Henry Wadsworth Longfellow, ed. Poems of Places: An Anthology in 31 Volumes.
America: Vols. XXV–XXIX. 1876–79.

Western States: Mammoth Cave, Ky.

The River in the Mammoth Cave

By George Dennison Prentice (1802–1870)

O DARK mysterious stream, I sit by thee

In awe profound, as myriad wanderers

Have sat before. I see thy waters move

From out the ghostly glimmerings of my lamp

Into the dark beyond, as noiselessly

As if thou wert a sombre river drawn

Upon a spectral canvas, or the stream

Of dim Oblivion flowing through the lone

And shadowy vale of death. There is no wave

To whisper on thy shore, or breathe a wail,

Wounding its tender bosom on thy sharp

And jagged rocks. Innumerous mingled tones,

The voices of the day and of the night,

Are ever heard through all our outer world,

For Nature there is never dumb; but here

I turn and turn my listening ear, and catch

No mortal sound, save that of my own heart,

That mid the awful stillness throbs aloud,

Like the far sea-surfs low and measured beat

Upon its rocky shore. But when a cry

Or shout or song is raised, how wildly back

Come the weird echoes from a thousand rocks,

As if unnumbered airy sentinels,

The genii of the spot, caught up the voice,

Repeating it in wonder,—a wild maze

Of spirit-tones, a wilderness of sounds,

Earth-born but all unearthly.
Thou dost seem,

O wizard stream, a river of the dead,—

A river of some blasted, perished world,

Wandering forever in the mystic void.

No breeze e’er strays across thy solemn tide;

No bird e’er breaks thy surface with his wing;

No star or sky or bow is ever glassed

Within thy depths; no flower or blade e’er breathes

Its fragrance from thy bleak banks on the air.

True, here are flowers, or semblances of flowers,

Carved by the magic fingers of the drops

That fall upon thy rocky battlements,—

Fair roses, tulips, pinks, and violets,—

All white as cerements of the coffined dead;

But they are flowers of stone, and never drank

The sunshine or the dew. O sombre stream,

Whence comest thou, and whither goest? Far

Above, upon the surface of old Earth,

A hundred rivers o’er thee pass and sweep,

In music and in sunshine, to the sea;

Thou art not born of them. Whence comest thou,

And whither goest? None of earth can know.

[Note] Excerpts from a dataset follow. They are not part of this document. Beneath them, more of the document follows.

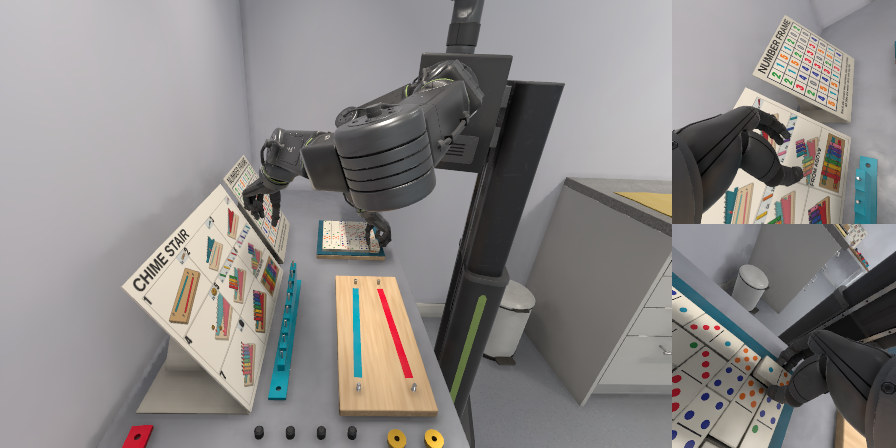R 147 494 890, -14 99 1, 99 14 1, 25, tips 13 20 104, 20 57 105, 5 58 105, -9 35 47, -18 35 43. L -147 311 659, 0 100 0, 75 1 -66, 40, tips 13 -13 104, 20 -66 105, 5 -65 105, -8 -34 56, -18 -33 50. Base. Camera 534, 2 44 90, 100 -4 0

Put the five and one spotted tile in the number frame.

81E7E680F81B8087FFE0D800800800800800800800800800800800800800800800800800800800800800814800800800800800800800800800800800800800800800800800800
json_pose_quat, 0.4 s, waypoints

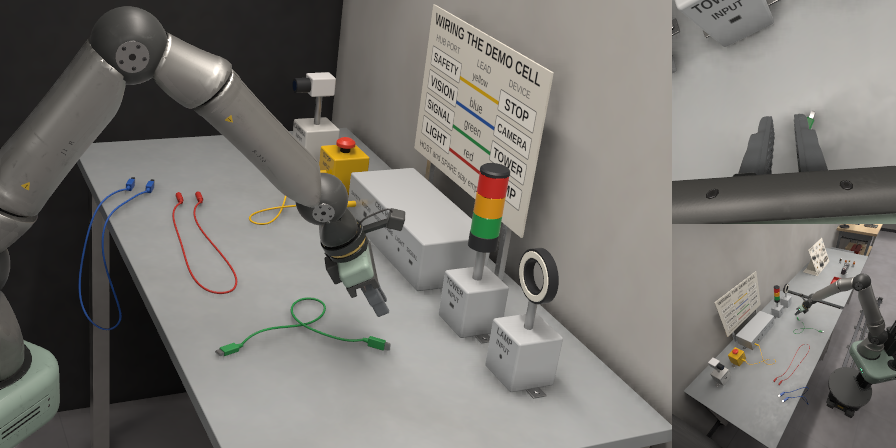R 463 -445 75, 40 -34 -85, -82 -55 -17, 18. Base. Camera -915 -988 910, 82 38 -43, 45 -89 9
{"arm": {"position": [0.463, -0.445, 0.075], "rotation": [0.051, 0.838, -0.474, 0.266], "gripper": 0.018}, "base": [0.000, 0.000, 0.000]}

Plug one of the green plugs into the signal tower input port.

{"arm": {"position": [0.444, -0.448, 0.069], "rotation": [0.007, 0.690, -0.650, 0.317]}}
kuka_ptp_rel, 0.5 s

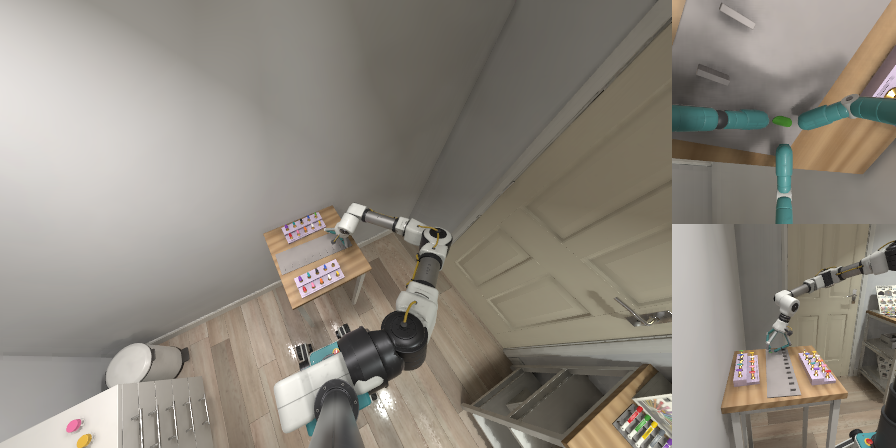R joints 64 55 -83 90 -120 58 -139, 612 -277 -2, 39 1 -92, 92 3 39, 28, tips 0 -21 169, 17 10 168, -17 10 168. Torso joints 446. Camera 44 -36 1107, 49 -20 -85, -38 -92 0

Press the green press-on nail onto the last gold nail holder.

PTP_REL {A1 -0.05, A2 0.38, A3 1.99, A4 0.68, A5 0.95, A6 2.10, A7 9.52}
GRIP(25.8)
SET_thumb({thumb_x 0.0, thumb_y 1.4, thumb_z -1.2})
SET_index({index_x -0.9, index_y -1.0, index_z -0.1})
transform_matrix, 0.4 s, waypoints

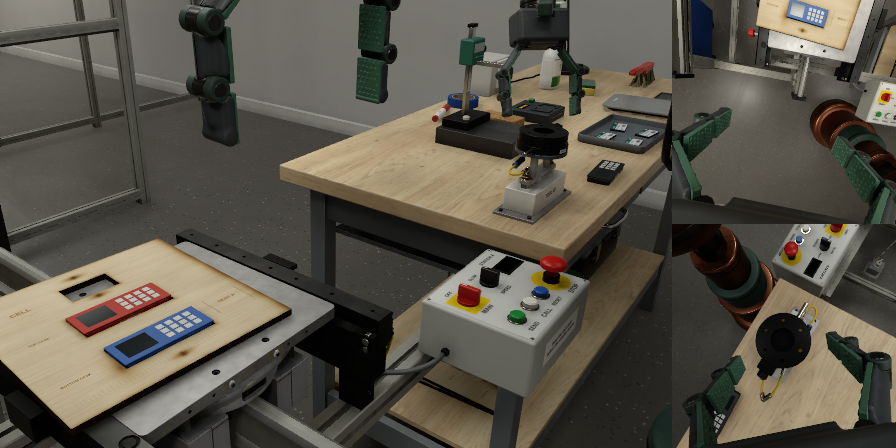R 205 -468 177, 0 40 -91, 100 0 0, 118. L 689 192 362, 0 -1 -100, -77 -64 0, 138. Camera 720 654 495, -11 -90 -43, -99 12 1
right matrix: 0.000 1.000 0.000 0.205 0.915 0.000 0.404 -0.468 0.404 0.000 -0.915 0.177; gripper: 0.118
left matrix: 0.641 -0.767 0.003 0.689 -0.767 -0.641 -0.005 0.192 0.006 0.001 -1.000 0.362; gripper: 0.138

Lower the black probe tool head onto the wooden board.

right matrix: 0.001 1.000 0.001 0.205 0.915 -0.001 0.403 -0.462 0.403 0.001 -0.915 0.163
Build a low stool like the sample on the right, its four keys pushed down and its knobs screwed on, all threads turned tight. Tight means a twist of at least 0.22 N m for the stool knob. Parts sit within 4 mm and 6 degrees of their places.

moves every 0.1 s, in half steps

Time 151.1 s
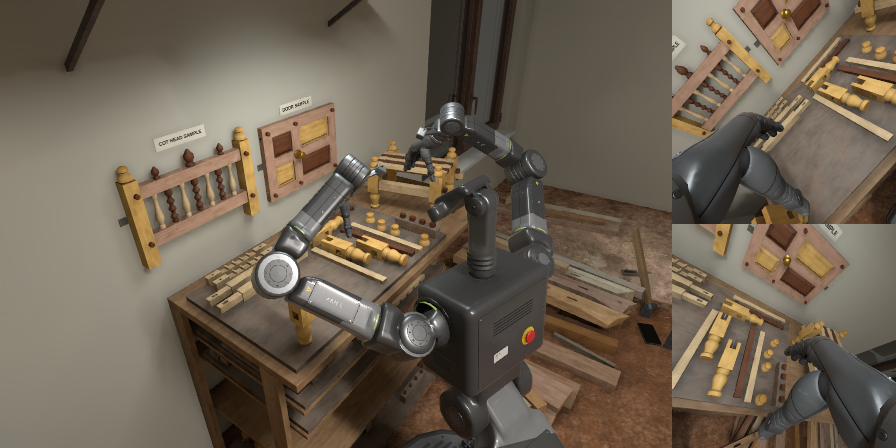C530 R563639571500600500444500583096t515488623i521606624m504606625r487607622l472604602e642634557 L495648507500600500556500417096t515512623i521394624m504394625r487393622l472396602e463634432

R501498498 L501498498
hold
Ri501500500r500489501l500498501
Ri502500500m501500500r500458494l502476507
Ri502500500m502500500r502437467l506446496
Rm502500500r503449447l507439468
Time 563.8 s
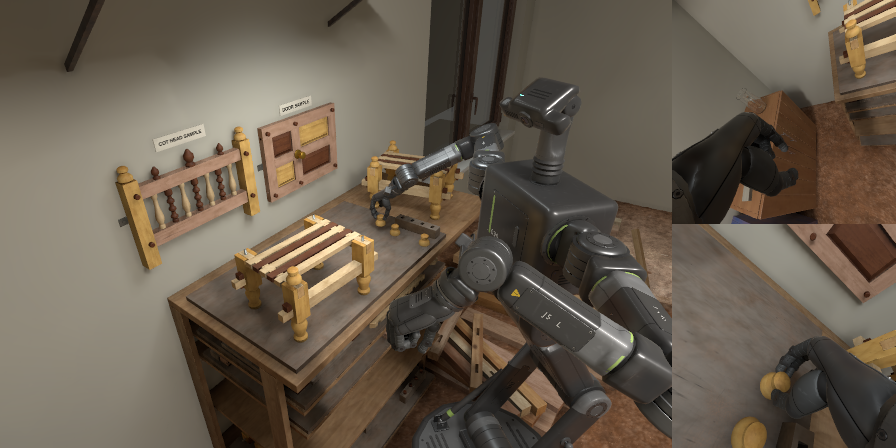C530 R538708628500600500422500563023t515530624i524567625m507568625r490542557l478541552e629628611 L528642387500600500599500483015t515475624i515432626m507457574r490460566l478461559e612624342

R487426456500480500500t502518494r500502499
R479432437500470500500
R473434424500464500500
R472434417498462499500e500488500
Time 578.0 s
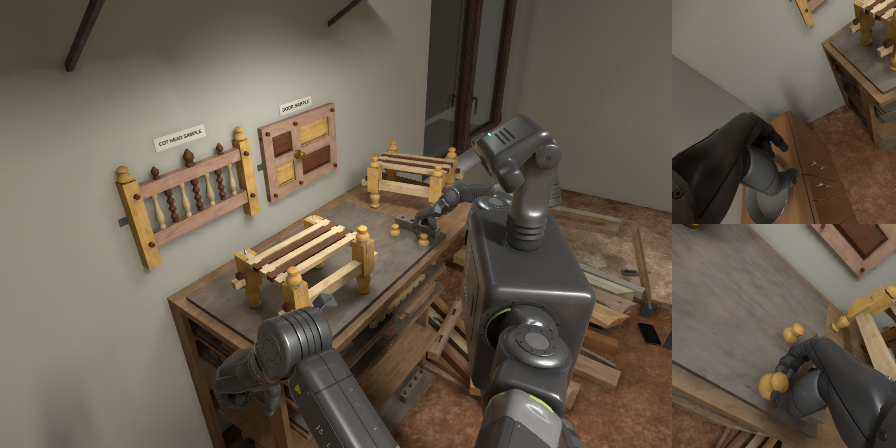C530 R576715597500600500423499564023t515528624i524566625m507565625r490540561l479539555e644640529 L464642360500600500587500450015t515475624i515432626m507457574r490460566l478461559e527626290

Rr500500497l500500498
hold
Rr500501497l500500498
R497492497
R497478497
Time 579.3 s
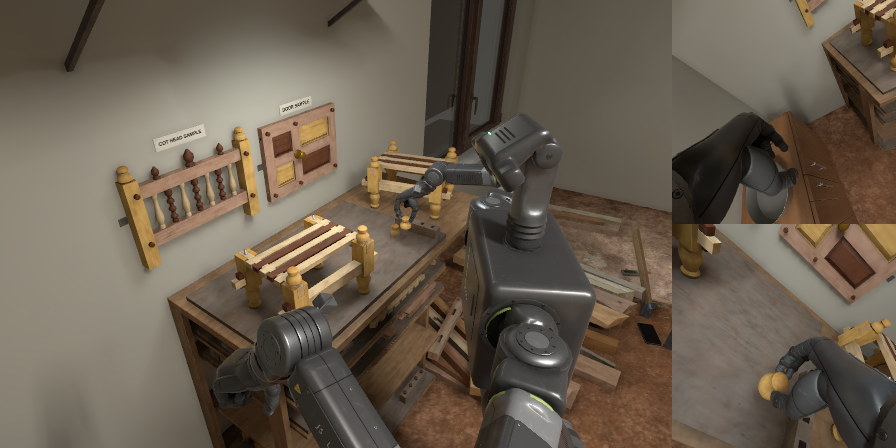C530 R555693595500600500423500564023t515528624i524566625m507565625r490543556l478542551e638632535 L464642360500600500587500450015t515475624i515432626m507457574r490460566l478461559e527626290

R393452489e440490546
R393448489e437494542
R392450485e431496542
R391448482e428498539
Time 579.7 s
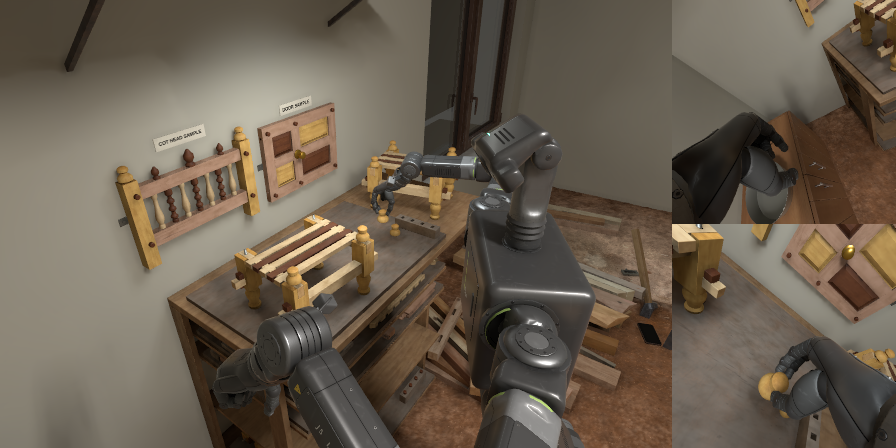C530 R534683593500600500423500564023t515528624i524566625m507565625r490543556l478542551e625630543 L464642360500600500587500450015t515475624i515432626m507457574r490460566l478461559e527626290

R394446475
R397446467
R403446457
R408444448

No mortal e’er has gazed upon thy source,—

No mortal seen where thy dark waters blend

With the abyss of Ocean. None may guess

The mysteries of thy course. Perchance thou hast

A hundred mighty cataracts, thundering down

Toward Earth’s eternal centre; but their sound

Is not for ear of man. All we can know

Is that thy tide rolls out, a spectre stream,

From yon stupendous, frowning wall of rock,

And, moving on a little way, sinks down

Beneath another mass of rock as dark

And frowning, even as life,—our little life,—

Born of one fathomless eternity,

Steals on a moment and then disappears

In an eternity as fathomless.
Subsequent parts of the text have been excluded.